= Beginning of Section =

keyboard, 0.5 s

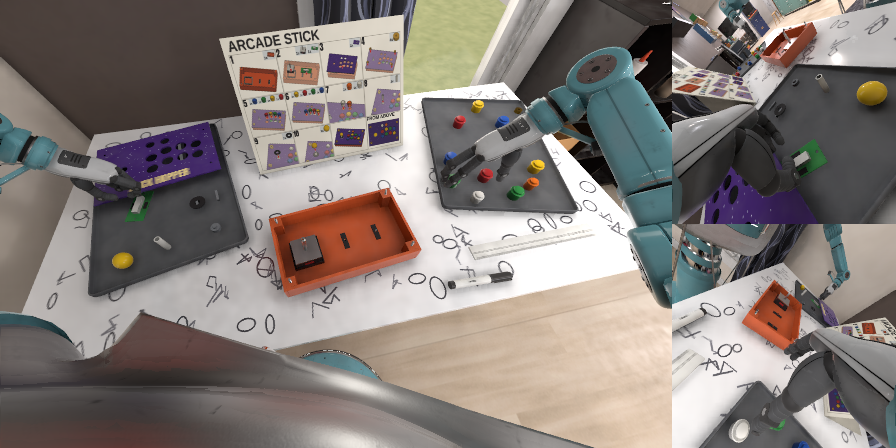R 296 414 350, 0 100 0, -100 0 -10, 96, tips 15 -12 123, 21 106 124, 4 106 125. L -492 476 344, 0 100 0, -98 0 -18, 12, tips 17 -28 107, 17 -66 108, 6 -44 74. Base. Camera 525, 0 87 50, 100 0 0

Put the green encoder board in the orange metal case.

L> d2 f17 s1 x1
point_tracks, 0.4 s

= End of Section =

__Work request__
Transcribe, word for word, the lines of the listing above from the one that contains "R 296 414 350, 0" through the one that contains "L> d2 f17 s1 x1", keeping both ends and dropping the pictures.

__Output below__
R 296 414 350, 0 100 0, -100 0 -10, 96, tips 15 -12 123, 21 106 124, 4 106 125. L -492 476 344, 0 100 0, -98 0 -18, 12, tips 17 -28 107, 17 -66 108, 6 -44 74. Base. Camera 525, 0 87 50, 100 0 0

Put the green encoder board in the orange metal case.

L> d2 f17 s1 x1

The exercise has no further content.